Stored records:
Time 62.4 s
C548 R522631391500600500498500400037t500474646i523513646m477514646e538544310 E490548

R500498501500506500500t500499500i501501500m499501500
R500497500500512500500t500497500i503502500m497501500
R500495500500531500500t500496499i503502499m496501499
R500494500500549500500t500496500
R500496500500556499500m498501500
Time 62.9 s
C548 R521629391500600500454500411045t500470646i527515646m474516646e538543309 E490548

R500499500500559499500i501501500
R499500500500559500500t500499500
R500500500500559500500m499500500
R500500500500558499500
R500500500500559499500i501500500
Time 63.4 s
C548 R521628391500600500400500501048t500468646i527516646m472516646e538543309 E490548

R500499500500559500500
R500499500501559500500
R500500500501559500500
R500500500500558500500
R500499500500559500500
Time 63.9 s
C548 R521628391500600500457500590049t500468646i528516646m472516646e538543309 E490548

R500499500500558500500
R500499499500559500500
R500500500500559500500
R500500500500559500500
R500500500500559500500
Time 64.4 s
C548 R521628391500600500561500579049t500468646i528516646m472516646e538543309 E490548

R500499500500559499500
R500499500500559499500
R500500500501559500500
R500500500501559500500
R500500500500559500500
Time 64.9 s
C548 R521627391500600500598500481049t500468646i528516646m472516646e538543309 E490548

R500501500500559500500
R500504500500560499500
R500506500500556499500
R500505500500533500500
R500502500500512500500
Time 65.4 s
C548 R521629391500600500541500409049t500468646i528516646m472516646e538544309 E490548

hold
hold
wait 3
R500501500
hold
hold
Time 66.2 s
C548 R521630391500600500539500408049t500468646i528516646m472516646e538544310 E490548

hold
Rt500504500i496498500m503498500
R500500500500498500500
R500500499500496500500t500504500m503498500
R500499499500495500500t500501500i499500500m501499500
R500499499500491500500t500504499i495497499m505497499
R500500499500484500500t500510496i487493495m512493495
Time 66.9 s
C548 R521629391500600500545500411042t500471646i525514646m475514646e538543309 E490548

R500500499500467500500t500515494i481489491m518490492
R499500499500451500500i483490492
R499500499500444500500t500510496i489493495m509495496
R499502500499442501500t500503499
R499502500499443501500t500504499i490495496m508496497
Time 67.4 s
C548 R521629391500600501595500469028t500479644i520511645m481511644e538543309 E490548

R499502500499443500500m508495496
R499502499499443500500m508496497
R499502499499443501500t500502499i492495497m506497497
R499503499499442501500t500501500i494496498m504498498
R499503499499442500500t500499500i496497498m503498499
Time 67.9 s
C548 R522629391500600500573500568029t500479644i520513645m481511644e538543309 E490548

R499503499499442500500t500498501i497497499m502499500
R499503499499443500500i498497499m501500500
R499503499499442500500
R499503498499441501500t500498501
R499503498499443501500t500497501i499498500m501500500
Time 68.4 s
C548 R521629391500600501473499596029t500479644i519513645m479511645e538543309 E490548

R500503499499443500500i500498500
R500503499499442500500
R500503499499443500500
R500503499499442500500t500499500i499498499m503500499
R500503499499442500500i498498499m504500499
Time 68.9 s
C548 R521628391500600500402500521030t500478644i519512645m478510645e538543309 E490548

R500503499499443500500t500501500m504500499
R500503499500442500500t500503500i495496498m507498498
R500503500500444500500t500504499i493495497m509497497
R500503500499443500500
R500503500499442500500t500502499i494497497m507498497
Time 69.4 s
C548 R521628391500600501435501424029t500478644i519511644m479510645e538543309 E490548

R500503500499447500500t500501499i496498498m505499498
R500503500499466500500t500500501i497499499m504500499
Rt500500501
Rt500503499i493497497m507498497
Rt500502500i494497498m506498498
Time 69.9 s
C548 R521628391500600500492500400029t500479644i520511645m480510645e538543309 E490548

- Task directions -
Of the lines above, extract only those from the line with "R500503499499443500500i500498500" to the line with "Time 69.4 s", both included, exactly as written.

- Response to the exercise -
R500503499499443500500i500498500
R500503499499442500500
R500503499499443500500
R500503499499442500500t500499500i499498499m503500499
R500503499499442500500i498498499m504500499
Time 68.9 s
C548 R521628391500600500402500521030t500478644i519512645m478510645e538543309 E490548

R500503499499443500500t500501500m504500499
R500503499500442500500t500503500i495496498m507498498
R500503500500444500500t500504499i493495497m509497497
R500503500499443500500
R500503500499442500500t500502499i494497497m507498497
Time 69.4 s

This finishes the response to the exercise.